As well-oiled a machine as the Chiefs looked the day I was there—everything looked easy and effortless on the practice field for the 27-year-old—Mahomes didn’t hesitate to pick a little at his own performance during our conversation.

That bullet downfield to Moore? The trick play run to perfection to Valdes-Scantling? The underneath routes to Rice and Kelce? Those didn’t come up.

“I’ve got to make sure I stay on top of the fundamentals,” he says. “I feel like today I got a little loose, and that’s something I have to work on through long, hard days of practice.”

You can translate the nitpicking into this: For Mahomes, every day is about pulling every lever, something that came to life again when I brought up his contract.

On the day of my visit, the ink wasn’t yet dry on Justin Herbert’s five-year, $262.5 million extension, one that has a new-money average of $52.5 million per year. It’s another deal (following those done by Jalen Hurts and Lamar Jackson) that’s raised questions on when Mahomes will rattle cages, with the 10-year extension he signed three summers ago again a topic of debate within the league.

The answer? Well, it seemed to me at least that he looks at his contract as yet another lever he can pull to have the on-field success he aspires to. Of course, he wants his worth. But he also wants to make sure everything’s right around him, and he knows giving the Chiefs cost certainty will help accomplish that, even if there needs to be some adjusting along the way. Which is one more place where he went back to Brady.
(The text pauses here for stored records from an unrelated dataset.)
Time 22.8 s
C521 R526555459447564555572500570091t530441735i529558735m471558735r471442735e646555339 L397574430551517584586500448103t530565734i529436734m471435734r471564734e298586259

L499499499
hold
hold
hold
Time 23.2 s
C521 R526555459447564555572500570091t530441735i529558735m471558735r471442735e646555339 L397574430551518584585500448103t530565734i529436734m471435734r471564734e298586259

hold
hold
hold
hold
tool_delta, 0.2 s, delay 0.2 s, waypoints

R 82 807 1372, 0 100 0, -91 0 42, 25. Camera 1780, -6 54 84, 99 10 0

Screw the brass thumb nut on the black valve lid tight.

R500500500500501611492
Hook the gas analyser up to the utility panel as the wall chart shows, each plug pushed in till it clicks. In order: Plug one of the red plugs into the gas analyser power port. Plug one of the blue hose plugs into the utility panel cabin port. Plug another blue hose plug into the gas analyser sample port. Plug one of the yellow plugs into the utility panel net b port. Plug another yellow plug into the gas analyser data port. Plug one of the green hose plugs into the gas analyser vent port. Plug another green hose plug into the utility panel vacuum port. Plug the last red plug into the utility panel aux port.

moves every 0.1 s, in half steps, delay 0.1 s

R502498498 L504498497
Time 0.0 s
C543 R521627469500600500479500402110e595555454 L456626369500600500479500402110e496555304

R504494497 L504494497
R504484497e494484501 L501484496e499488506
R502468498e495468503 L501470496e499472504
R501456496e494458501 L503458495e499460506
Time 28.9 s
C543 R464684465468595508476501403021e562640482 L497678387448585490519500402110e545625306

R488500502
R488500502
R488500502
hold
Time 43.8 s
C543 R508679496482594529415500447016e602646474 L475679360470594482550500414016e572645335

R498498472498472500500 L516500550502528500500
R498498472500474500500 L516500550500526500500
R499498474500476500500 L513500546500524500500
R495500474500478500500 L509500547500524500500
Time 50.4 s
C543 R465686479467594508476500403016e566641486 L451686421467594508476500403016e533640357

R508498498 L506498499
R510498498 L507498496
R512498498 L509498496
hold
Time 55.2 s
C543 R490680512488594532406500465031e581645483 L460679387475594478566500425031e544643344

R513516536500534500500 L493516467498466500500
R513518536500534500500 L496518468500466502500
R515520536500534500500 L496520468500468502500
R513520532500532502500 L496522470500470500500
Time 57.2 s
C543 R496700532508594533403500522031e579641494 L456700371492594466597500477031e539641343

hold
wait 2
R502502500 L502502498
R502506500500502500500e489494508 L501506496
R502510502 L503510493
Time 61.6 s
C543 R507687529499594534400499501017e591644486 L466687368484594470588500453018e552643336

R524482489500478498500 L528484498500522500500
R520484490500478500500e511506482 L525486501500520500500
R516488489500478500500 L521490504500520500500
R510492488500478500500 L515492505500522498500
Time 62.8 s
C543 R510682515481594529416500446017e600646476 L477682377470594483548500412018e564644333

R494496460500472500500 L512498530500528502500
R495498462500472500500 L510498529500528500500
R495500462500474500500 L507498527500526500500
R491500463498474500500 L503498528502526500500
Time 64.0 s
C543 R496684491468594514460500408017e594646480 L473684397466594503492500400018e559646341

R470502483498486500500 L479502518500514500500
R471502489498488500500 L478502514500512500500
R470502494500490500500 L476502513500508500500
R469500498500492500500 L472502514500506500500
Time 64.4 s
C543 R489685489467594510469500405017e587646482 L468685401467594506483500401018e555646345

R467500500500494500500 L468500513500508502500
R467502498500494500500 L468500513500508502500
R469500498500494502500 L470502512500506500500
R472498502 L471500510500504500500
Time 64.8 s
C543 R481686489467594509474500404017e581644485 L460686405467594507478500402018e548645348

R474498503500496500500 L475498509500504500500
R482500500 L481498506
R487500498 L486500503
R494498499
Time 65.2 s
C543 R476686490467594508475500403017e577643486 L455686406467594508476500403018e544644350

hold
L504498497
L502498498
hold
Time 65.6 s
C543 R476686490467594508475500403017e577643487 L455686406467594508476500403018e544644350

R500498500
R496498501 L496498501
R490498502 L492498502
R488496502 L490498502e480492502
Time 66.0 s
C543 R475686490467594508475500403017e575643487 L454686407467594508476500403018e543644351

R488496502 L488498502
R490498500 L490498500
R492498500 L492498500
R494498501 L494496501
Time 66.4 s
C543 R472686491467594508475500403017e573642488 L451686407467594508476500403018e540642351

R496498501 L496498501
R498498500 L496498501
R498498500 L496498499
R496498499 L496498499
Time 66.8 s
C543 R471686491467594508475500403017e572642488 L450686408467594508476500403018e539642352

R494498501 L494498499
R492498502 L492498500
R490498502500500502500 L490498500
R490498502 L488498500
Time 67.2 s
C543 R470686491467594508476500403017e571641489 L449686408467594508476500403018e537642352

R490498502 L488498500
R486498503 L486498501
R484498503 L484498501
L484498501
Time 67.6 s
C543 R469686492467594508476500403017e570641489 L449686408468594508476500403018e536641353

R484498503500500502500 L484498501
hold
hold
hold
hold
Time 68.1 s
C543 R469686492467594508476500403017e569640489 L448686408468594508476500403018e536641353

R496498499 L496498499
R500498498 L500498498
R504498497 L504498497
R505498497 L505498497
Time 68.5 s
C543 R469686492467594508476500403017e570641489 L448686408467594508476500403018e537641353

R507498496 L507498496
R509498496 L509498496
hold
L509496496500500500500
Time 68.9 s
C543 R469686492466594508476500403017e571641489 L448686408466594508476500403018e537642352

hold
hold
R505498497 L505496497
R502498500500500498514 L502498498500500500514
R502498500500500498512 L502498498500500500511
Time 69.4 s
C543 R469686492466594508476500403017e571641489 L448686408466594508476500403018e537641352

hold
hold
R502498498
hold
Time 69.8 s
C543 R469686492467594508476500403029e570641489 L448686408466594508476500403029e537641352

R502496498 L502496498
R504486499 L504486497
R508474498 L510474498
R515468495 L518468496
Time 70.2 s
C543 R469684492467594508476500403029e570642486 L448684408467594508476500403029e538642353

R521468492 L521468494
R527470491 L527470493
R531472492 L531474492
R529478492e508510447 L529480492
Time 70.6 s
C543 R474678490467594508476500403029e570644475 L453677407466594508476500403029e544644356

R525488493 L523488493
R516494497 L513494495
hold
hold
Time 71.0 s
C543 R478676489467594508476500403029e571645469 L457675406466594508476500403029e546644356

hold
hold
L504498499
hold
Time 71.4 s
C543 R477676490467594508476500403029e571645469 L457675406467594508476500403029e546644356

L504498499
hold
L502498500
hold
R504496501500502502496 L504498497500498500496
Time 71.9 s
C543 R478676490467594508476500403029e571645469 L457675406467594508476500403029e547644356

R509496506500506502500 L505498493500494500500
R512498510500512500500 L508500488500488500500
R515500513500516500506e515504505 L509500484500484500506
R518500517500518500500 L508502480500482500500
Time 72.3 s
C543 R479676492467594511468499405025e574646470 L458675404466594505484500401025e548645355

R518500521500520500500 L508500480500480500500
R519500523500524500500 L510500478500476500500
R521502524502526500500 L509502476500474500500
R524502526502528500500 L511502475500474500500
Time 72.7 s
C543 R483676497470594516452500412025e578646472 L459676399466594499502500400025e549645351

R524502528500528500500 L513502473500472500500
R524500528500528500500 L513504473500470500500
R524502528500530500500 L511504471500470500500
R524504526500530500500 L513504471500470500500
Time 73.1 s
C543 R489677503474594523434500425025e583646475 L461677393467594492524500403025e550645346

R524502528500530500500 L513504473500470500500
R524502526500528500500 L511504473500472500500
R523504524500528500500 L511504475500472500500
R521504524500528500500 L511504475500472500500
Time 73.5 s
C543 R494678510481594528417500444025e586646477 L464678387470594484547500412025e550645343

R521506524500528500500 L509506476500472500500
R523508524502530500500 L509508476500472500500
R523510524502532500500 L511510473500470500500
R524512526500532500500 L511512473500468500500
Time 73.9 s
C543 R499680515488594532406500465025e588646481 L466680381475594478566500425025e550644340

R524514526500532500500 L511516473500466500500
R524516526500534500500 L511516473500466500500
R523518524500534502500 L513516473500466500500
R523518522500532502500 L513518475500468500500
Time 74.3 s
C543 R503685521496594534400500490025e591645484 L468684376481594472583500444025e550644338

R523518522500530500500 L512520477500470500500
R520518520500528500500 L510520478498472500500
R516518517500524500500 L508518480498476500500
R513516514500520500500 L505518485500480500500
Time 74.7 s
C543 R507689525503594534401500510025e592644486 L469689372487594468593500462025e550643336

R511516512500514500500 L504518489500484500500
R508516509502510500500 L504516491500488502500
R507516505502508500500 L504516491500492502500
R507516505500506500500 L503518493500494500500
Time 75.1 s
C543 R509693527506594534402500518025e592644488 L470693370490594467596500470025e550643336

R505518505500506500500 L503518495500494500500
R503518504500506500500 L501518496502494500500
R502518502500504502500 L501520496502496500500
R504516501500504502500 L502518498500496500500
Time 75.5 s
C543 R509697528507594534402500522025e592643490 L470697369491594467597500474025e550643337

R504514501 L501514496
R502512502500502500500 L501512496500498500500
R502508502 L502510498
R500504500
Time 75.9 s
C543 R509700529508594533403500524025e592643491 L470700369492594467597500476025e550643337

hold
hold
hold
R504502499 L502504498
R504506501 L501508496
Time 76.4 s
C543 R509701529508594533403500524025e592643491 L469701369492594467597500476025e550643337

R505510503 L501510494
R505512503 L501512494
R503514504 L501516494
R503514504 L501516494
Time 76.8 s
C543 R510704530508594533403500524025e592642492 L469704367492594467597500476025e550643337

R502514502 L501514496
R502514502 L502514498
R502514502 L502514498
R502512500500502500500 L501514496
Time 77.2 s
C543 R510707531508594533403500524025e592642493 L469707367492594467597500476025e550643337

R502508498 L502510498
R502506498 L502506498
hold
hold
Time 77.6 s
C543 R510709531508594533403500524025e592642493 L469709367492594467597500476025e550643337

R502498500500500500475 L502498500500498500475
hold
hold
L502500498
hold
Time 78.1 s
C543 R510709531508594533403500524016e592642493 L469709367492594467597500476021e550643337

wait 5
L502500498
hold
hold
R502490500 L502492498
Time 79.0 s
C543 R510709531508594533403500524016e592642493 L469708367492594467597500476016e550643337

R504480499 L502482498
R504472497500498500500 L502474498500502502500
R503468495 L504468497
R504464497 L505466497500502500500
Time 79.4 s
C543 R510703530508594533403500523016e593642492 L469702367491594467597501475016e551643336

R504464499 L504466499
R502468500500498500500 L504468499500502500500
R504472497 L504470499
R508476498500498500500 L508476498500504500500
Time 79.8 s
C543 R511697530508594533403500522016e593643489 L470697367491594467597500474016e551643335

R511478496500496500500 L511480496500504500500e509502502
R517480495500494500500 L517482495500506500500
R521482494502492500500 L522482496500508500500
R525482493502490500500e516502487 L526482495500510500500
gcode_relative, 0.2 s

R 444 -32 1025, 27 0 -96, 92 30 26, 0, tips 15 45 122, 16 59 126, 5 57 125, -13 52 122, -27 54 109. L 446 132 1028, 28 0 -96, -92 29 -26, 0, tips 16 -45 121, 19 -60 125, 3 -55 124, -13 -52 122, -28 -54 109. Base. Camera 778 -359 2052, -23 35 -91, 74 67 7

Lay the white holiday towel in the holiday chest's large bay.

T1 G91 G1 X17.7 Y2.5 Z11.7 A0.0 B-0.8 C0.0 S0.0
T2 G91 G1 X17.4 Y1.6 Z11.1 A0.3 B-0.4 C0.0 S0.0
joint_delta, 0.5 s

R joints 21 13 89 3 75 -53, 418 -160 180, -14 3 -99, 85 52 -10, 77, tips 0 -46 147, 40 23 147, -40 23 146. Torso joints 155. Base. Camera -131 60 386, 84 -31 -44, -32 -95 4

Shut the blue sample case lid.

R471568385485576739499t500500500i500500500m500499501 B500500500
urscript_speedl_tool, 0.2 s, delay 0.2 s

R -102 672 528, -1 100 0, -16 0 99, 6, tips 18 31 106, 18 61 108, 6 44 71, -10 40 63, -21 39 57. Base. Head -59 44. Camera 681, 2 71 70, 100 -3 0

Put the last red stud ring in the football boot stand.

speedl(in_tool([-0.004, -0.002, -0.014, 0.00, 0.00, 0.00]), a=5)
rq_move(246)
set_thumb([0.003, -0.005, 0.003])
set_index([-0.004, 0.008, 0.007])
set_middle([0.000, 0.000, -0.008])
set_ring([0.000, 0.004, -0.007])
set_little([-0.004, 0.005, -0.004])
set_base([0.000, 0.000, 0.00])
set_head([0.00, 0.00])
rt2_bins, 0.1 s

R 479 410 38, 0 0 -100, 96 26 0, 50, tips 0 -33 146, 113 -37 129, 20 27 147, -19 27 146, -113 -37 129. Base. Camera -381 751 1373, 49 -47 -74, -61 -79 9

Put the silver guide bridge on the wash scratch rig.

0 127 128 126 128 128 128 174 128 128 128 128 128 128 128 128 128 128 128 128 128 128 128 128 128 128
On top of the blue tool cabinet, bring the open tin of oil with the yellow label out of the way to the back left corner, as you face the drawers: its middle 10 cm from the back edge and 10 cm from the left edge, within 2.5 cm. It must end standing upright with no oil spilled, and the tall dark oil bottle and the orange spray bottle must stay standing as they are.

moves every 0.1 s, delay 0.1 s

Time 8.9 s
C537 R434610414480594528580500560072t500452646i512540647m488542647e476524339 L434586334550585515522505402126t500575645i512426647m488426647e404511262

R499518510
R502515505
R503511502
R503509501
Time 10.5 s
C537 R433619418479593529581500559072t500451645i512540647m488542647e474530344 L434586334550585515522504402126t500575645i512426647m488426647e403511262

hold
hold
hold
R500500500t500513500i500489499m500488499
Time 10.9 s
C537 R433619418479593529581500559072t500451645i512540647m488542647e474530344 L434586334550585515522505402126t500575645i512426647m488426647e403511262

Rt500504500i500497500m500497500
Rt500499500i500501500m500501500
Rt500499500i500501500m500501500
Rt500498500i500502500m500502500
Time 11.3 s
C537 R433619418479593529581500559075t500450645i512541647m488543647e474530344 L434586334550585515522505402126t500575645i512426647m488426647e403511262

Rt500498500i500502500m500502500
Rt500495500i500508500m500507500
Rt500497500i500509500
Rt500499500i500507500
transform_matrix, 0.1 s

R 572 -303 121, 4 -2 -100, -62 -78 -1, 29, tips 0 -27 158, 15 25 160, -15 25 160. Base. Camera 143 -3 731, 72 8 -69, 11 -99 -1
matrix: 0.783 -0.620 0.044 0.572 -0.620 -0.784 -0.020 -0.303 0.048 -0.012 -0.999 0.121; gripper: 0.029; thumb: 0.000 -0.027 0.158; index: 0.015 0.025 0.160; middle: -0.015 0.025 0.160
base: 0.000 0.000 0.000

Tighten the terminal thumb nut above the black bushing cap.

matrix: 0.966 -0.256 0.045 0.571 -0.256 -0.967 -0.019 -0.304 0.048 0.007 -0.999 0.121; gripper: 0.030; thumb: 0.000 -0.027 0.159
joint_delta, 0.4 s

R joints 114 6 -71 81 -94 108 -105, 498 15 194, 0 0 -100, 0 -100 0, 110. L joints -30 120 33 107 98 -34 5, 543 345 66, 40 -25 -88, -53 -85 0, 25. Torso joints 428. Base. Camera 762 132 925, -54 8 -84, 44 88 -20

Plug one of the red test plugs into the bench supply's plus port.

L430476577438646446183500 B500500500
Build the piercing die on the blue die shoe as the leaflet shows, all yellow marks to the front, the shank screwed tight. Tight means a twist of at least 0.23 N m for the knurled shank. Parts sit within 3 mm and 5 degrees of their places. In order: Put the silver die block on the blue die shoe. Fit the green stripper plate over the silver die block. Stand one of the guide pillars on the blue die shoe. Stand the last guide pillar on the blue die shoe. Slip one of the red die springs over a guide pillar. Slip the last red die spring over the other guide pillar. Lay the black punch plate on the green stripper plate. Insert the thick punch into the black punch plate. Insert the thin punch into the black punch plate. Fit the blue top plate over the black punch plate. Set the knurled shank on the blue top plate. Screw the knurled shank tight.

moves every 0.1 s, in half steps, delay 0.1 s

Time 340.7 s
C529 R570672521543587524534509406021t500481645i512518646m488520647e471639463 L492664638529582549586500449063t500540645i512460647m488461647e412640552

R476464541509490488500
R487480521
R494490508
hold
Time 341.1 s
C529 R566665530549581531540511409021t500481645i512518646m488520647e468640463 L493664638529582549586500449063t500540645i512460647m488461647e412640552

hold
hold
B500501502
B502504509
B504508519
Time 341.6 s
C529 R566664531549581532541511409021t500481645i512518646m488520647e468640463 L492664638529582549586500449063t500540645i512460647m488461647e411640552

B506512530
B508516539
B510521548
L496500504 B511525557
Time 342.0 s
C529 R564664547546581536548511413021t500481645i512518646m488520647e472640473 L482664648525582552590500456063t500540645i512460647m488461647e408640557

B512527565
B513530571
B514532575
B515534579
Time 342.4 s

“I’ve looked at Tom’s model and how he did it,” Mahomes says. “That’s it—you want to make money for yourself and for your family. You want to keep pushing the market forward for other quarterbacks. You don’t want to be someone that they [use against other players]. But at the same time, I want these other guys to get paid. I want Chris Jones to be in training camp. I want Travis Kelce to always be making money. I want everybody on the team here.

“I have a great offensive line. It’s everything around me. It’s all about having open conversation with [GM] Brett Veach, Coach Reid, [owner] Clark Hunt, and just knowing where that happy medium is. That will be out there throughout my entire career. To me, it’s not always about being the highest-paid. It’s about making enough money for me and my family, and keep moving the game forward for everybody.”

So, essentially, it’s another area where, within reason, Mahomes will position himself to raise a bar that’s already been pushed into the stratosphere.

How high that bar could be raised, over time, remains to be seen. And Mahomes, for his part, wasn’t going to guess on just where he can take all this. But just as clear? He really wants to find out—and he knows there’s only one way to do that.

“Obviously, as a competitor, you want to win as many championships as possible,” he says. “Tom has the ultimate goal, at seven. It’s hard to see seven. You know how hard it is to win championships in this league. But I’ve always said what motivates me is not having regrets. I truly mean that. I know how blessed I am to be on this team with Travis Kelce and with all these receivers and Coach Reid calling plays and all these great coaches.

“I don’t want to look back at the end of my career and say I didn’t give everything I had. I think if I give everything I have, obviously I want to win as many rings as I can, but when I leave my career, if I say I gave everything I had, it won’t matter how many rings. I’ll know that I’d have done everything I could on the football field.”

And if the start of his career is any indication, the rest will probably take care of itself.